Tag Archives: group

Triggered

I want to rip my insides out. The body memories are back… 

Between the new group, added work days, recent attempts at contact from my dad’s sister, and other stressor, I’m feeling really triggered lately. 

I told Dr C. I also voiced that I was afraid she might tell me group was not a good idea, since it was contributing to the triggering. She didn’t say I’d have to leave though, so that’s good. I hope she doesn’t change her mind. Yeah, group is triggering, but it’s also nice to know some other people who can relate. I’ve never sat in a room with other people who understood (and voiced their understanding) my symptoms. They understand what it’s like to dissociate, to jump at triggers, to feel things in their bodies that were over decades ago… there’s a sad relief in knowing I’m not alone. 


Sorry I haven’t been around much lately. Losing Chow has been difficult to adjust to. I’ve been withdrawing into myself, yet, paradoxically, throwing myself into things outside the home. It sounds contradictory, I know. 

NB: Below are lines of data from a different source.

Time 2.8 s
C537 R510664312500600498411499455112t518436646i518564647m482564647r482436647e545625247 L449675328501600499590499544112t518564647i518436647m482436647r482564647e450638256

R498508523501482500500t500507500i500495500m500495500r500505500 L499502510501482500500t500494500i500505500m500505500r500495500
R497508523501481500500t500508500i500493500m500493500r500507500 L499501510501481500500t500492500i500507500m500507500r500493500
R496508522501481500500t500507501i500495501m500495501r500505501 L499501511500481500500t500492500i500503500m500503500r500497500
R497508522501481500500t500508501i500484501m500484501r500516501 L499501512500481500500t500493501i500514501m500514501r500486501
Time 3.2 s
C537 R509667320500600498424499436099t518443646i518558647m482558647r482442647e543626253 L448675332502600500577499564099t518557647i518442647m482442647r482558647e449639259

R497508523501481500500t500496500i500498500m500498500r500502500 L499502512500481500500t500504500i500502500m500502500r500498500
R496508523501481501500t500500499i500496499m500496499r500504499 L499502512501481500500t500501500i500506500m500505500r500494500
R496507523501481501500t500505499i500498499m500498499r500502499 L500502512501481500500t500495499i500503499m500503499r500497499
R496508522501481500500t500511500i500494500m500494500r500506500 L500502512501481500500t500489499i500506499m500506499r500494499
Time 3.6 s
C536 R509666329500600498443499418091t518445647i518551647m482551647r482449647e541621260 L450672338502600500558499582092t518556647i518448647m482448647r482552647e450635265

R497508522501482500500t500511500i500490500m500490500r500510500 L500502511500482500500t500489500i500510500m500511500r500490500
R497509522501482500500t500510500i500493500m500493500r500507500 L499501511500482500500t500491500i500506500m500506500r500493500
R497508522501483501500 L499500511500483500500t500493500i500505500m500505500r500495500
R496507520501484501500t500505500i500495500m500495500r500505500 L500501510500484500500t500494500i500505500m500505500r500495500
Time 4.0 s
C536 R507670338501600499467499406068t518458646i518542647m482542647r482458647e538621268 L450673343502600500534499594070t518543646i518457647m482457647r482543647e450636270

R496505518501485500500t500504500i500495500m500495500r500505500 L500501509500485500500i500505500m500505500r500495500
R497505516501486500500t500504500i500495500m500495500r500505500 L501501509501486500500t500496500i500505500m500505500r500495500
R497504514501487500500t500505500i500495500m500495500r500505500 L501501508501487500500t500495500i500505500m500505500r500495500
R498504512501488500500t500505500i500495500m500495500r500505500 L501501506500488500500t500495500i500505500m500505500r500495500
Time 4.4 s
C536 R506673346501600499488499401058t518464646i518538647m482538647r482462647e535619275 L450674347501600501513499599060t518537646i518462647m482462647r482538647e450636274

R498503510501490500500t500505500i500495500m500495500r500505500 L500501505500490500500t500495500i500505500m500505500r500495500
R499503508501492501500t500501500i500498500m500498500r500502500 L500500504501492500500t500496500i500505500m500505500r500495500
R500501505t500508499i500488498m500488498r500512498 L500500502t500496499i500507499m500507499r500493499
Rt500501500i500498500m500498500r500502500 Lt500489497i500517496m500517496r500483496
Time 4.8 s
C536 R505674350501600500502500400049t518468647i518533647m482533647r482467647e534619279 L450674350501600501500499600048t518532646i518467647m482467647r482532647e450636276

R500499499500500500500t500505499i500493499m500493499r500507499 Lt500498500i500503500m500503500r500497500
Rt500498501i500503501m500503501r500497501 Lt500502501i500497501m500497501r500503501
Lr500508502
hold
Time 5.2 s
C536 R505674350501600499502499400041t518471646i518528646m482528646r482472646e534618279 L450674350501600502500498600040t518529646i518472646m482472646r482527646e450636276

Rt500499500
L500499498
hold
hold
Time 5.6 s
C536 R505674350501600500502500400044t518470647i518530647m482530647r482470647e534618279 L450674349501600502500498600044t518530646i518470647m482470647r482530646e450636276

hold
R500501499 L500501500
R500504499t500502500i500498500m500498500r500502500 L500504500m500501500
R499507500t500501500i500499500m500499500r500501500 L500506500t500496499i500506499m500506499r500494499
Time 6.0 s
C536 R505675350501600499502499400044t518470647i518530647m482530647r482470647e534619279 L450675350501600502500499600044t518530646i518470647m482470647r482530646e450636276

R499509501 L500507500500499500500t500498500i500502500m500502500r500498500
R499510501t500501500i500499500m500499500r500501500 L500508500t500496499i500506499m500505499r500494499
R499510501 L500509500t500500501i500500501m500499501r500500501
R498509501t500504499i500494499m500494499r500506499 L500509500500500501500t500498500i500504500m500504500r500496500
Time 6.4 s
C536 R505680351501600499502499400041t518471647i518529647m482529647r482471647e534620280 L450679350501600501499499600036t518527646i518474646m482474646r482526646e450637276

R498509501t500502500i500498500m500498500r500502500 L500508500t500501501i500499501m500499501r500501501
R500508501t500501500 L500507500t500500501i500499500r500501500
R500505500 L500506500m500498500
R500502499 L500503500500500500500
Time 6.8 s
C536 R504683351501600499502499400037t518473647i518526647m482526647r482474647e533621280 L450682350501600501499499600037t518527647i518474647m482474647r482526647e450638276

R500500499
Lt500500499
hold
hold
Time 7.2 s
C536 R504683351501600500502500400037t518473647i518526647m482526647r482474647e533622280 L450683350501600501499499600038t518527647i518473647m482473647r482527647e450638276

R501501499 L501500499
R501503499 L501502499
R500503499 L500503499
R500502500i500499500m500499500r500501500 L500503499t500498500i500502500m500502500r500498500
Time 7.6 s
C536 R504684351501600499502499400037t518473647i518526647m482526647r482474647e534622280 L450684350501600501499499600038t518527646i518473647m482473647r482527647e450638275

I’ve been burying the emotional part of me behind a bombardment of stimuli and activities. There’s rarely a moment when I’m not desperately distracting myself.  I’ve not been doing much by way of art or writing though. It’s been mostly “mindless” stuff, like going to dinner with friends (and avoiding anything other than surface conversation), taking the dogs to the park, that kind of stuff. 

I’ve even avoided taking much in therapy. At least, I have up to now. Today’s session might be different. I’ve started attending a group Dr C put together for adult survivors of [mumble, mumble, mumble]… I still cringe and have a small freak-out moment when I hear the title… we’ve met twice so far. The first one was mostly intros and basic group guidelines. The second one was a bit more topic-oriented around explaining PTSD, the symptoms, and how early abuse plays into it. I was ok for the psychoeducational piece of the group, but struggled to stay present when it turned more into talking about the effects on a personal level. 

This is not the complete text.